Le député du Parti québécois Nicolas Marceau a quant à lui rappelé qu’après les États-Unis, c’est la Barbade qui figure au sommet de la liste des pays qui reçoivent le plus d’investissements directs des Canadiens. «Le PIB de la Barbade, c’est 7 G$. Entre 2013 et 2014, il s’est transféré du Canada le même montant. De toute évidence, ça n’a pas contribué à augmenter le PIB. Où va cet argent?
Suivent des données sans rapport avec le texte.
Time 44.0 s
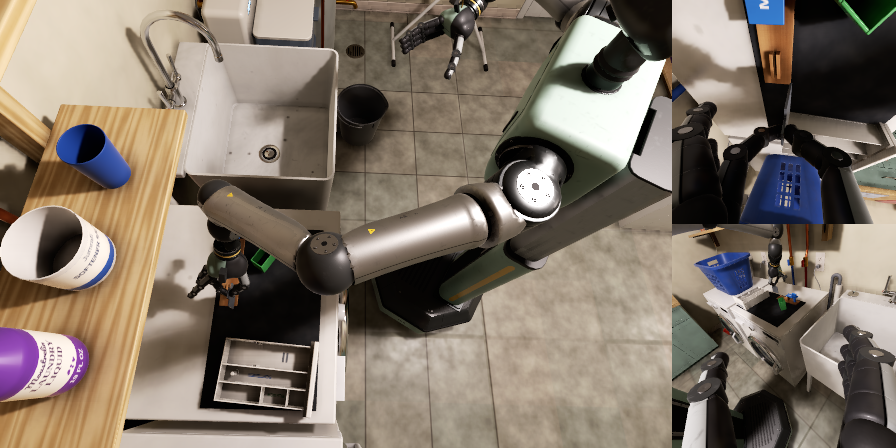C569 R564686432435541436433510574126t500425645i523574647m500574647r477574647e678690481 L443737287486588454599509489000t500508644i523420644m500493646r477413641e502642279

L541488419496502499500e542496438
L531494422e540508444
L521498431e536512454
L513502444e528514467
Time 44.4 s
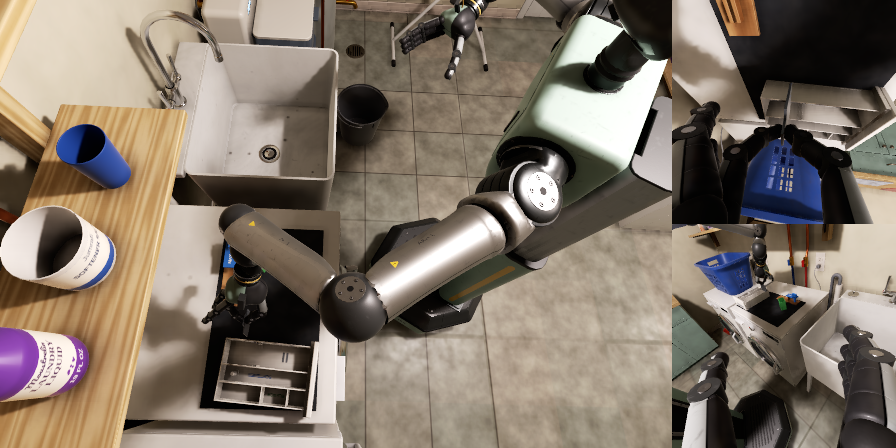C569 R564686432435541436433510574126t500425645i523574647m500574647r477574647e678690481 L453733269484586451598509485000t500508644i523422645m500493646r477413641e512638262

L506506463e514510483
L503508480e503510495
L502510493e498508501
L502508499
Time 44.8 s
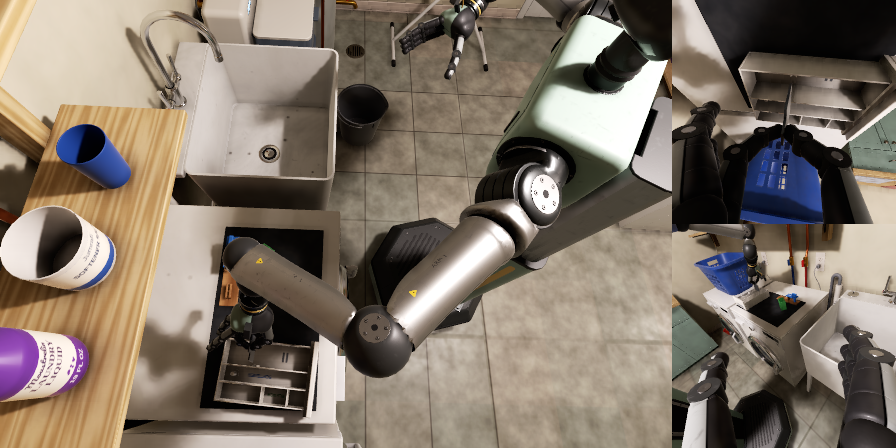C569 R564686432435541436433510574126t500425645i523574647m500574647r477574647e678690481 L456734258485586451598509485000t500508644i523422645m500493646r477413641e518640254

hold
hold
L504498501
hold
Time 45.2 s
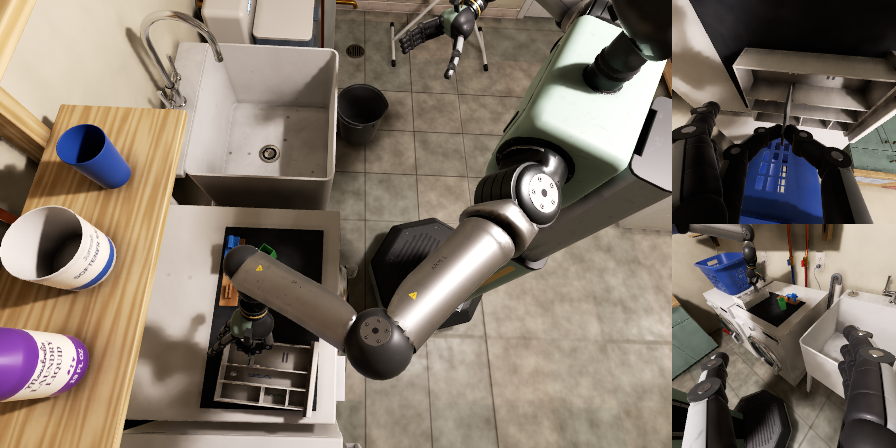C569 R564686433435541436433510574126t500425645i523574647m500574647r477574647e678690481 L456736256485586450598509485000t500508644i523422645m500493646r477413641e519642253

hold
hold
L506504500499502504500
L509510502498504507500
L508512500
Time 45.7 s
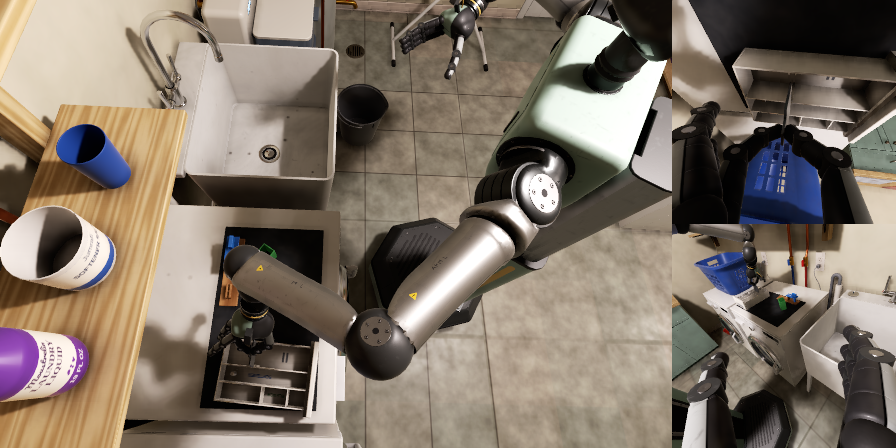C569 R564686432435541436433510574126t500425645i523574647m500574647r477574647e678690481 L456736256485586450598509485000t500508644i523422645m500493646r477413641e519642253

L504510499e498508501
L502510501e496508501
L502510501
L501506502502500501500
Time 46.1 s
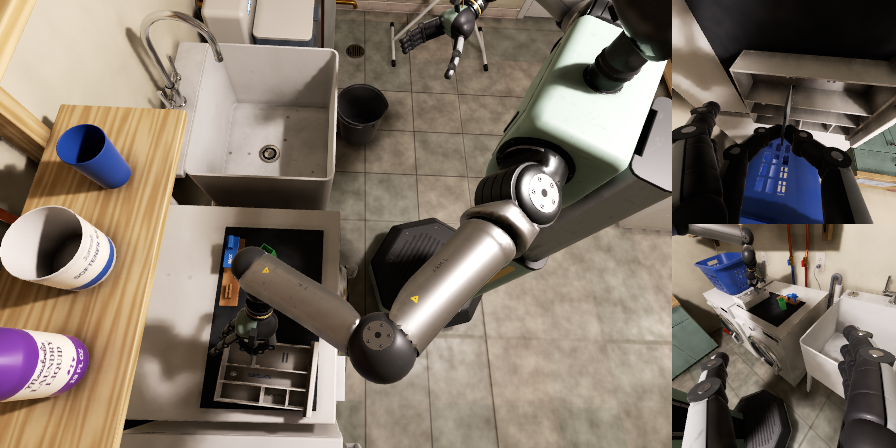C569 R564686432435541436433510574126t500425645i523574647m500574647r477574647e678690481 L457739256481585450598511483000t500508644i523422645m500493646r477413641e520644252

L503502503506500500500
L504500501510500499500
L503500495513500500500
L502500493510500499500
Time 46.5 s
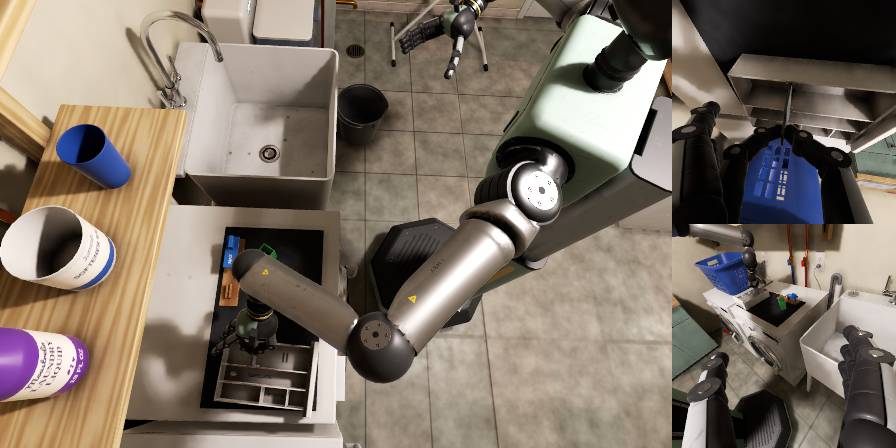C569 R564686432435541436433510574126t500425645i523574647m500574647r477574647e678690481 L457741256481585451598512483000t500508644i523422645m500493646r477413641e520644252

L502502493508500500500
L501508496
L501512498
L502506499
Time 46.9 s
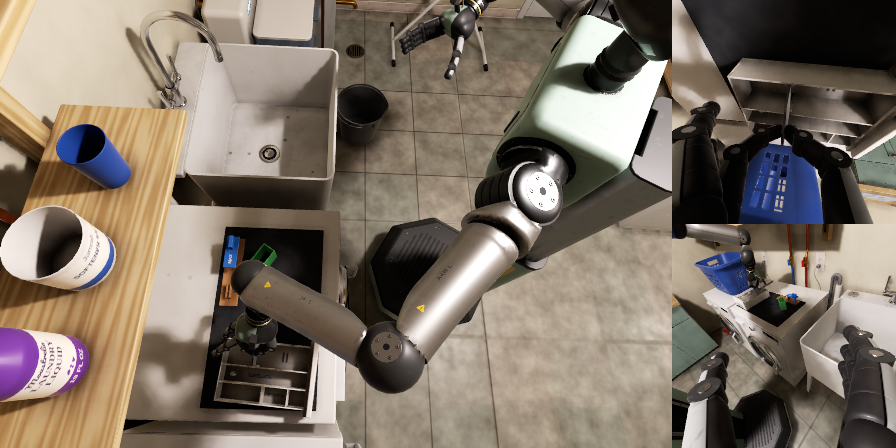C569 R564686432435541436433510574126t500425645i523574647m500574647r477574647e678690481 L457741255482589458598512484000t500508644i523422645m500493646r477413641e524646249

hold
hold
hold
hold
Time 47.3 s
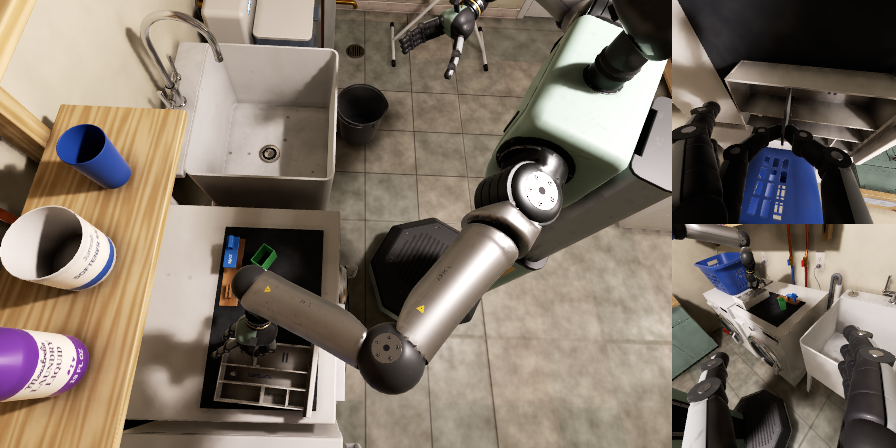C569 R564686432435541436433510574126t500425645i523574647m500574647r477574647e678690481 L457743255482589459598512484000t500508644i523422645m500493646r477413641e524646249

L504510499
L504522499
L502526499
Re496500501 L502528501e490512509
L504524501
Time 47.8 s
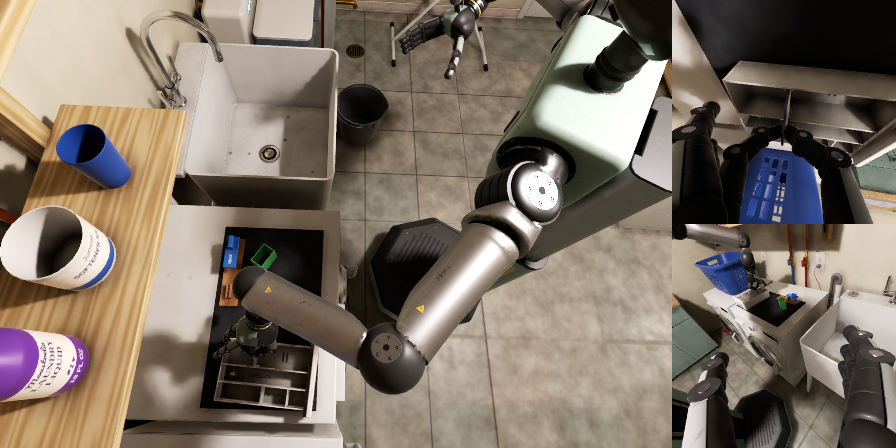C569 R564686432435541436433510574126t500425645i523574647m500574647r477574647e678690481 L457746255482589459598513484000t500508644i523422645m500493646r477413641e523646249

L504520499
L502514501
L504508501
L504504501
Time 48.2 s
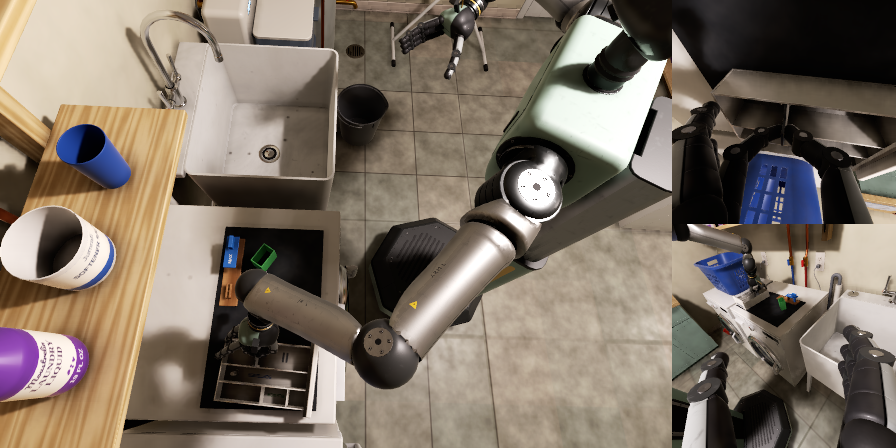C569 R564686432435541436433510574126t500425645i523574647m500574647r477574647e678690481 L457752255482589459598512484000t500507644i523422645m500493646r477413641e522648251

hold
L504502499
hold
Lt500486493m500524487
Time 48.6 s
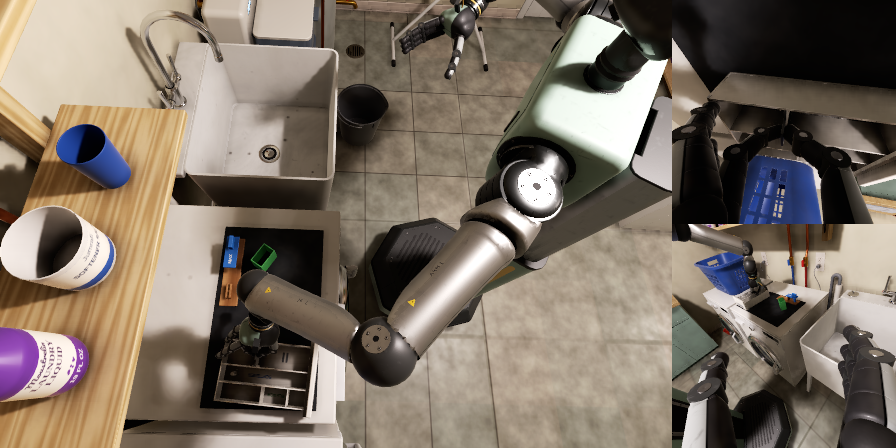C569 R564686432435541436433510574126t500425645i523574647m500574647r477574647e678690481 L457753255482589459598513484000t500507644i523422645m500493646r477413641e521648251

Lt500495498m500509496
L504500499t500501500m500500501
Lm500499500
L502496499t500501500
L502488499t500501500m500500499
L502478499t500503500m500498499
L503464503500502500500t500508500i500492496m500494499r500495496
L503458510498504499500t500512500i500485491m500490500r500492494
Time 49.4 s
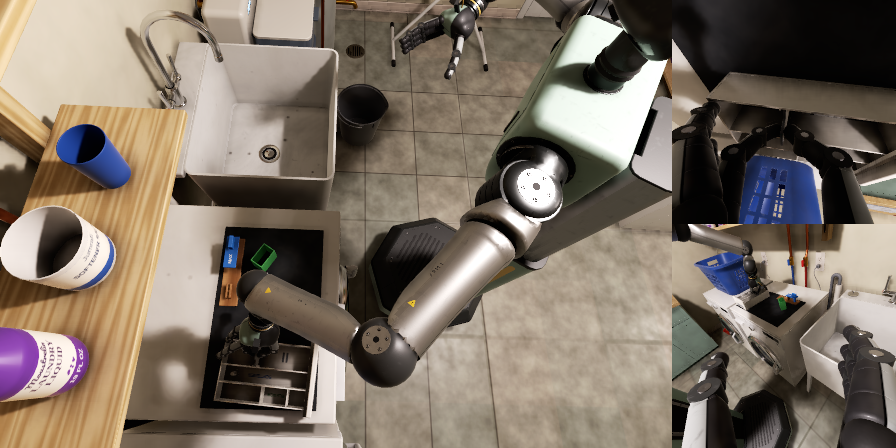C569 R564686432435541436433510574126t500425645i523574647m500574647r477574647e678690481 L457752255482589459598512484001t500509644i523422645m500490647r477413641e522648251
À quoi sert cet argent?» a-t-il demandé.


Le représentant de la Banque Royale a reconnu que cet investissement à la Barbade était réalisé «pour des raisons fiscales», soulignant l’importance d’une coordination internationale pour s’attaquer aux problèmes.


Jersey et Delaware


André Spénard a ensuite souligné à la Banque Royale qu’elle avait huit filiales à Jersey, dont la population est de 97 000 habitants. «Est-ce que vous soutenez les entreprises locales là-bas?» a-t-il demandé d’un ton ironique.


Le vice-président de la Banque, Russell Purre, a répondu que les activités de la banque dans les îles anglo-normandes (Jersey) servent des «clients qui veulent avoir une certaine protection, car ils résident dans un pays qui n’a pas les lois qu’on a ici, au Canada, en matière de protection. Ça peut être des personnes qui voudraient avoir une planification financière appropriée, une planification pour les héritiers, pour le patrimoine, par exemple».


Françoise David a continué en mentionnant que cette banque avait une douzaine d’entités au Delaware, dont la population est de 800 000 habitants. «Est-ce que vous soutenez les entreprises locales là-bas ou est-ce que, au fond, vous participez à un très large système d’évitement fiscal?» a-t-elle questionné.


Le représentant de la banque a répondu que les entités au Delaware visaient à soutenir les entreprises américaines, rendant sceptique la députée de Québec solidaire, qui a ajouté qu’une trentaine d’entreprises québécoises ne faisant pas affaire aux États-Unis avaient pourtant pignon sur rue au Delaware.